After service a sort of processional instinct drew people up to the house: they waited about till permission was given, and went in to look at their old man, lying in high state among his books. I did not go. Beloved, I have never yet seen death: you have, I know. Do you, I wonder, remember your father better than I mine:—or your brother? Are they more living because you saw them once not living? I think death might open our eyes to those we lived on ill terms with, but not to the familiar and dear. I do not need you dead, to be certain that your heart has mine for its true inmate and mine yours.
I love you, I love you: so let good-night bring you good-morning!
N.
At long intervals, dearest, I write to you a secret all about yourself for my eyes to see: because, chiefly because, I have not you to look at. Thus I bless myself with you.

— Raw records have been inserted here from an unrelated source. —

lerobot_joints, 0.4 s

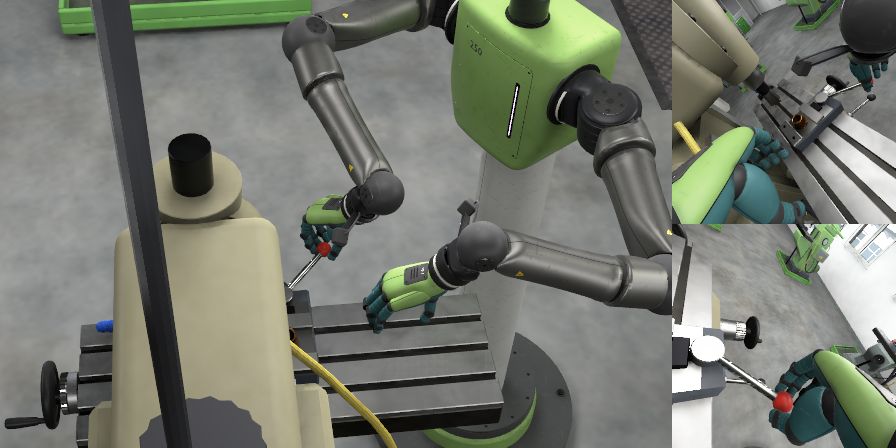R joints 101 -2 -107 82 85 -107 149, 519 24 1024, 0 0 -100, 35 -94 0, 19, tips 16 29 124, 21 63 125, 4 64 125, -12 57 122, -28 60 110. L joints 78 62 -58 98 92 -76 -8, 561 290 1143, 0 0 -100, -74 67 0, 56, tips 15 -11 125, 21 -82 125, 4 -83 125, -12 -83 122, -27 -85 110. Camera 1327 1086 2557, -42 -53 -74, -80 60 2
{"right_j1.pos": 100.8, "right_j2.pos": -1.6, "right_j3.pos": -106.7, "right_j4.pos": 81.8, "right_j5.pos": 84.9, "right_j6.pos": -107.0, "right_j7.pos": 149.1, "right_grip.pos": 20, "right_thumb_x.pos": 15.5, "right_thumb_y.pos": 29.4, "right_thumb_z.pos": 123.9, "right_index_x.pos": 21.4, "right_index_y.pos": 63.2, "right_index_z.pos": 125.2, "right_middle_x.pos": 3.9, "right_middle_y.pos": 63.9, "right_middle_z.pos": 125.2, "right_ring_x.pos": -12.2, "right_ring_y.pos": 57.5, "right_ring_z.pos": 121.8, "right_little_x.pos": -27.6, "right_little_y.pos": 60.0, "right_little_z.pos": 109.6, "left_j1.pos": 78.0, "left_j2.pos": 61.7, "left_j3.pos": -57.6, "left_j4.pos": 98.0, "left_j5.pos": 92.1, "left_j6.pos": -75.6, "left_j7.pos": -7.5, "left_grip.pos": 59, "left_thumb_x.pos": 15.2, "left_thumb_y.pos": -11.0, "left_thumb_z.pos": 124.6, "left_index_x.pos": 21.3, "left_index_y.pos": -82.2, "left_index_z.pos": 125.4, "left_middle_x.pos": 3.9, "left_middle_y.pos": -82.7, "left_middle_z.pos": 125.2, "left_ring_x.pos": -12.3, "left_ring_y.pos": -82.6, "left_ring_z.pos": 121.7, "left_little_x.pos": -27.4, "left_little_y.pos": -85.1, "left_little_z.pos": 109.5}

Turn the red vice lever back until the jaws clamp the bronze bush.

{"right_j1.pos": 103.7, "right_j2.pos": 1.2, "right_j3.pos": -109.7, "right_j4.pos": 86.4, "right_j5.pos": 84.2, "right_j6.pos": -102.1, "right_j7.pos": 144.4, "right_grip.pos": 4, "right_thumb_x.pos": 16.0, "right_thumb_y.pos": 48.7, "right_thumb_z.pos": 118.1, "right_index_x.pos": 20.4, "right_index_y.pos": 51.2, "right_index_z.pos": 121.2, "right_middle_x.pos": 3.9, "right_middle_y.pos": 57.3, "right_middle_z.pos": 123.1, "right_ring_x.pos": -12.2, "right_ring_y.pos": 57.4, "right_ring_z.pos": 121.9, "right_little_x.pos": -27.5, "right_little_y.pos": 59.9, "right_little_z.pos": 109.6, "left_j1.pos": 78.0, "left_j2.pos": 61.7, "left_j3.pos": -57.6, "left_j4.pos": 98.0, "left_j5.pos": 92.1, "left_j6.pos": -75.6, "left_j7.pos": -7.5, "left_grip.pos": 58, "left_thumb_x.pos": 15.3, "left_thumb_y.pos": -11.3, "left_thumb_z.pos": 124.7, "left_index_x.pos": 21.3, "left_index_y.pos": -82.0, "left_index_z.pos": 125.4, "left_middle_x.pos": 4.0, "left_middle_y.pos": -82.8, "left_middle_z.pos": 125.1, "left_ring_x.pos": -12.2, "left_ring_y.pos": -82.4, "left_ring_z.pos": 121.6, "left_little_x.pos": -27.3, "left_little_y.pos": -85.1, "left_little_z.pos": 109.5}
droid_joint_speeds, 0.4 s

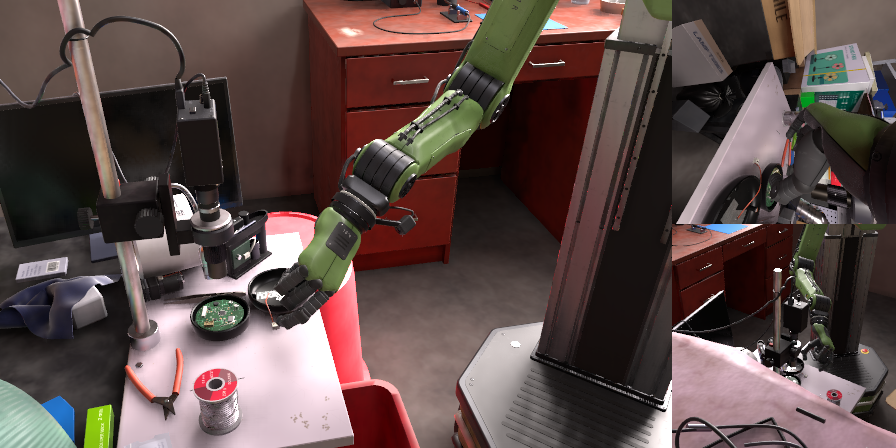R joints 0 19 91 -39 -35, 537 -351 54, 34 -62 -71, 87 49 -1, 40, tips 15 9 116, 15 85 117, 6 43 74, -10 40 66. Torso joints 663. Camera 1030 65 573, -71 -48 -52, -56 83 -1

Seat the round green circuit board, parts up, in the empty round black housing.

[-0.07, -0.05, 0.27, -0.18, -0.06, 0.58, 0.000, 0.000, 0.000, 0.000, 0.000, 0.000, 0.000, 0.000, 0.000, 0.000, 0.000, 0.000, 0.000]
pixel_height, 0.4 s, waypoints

Away over the world west of this and a little bit north is the city of spires where you are now. Never having seen it I am the more free to picture it as I like: and to me it is quite full of you:—quite greedily full, Beloved, when elsewhere you are so much wanted! I send my thoughts there to pick up crumbs for me.
It is a strange blend of notions—wisdom and ignorance combined: for you I seem to know perfectly; but of your life nothing at all. And yet nobody there knows so much about you as I. What you do matters so much less than what you are. You, who are the clearest heart in all the world, do what you will, you are so still to me, Beloved.
I take a happy armful of thoughts about you into all my dreams: and when I wake they are there still, and have done nothing but remain true. What better can I ask of them?
You do love me: you have not changed? Without change I remain yours so long as I live.
O.
And you, Beloved, what are you thinking of me all this while? Think well of me, I beg you: I deserve so much, loving you as truly as I do!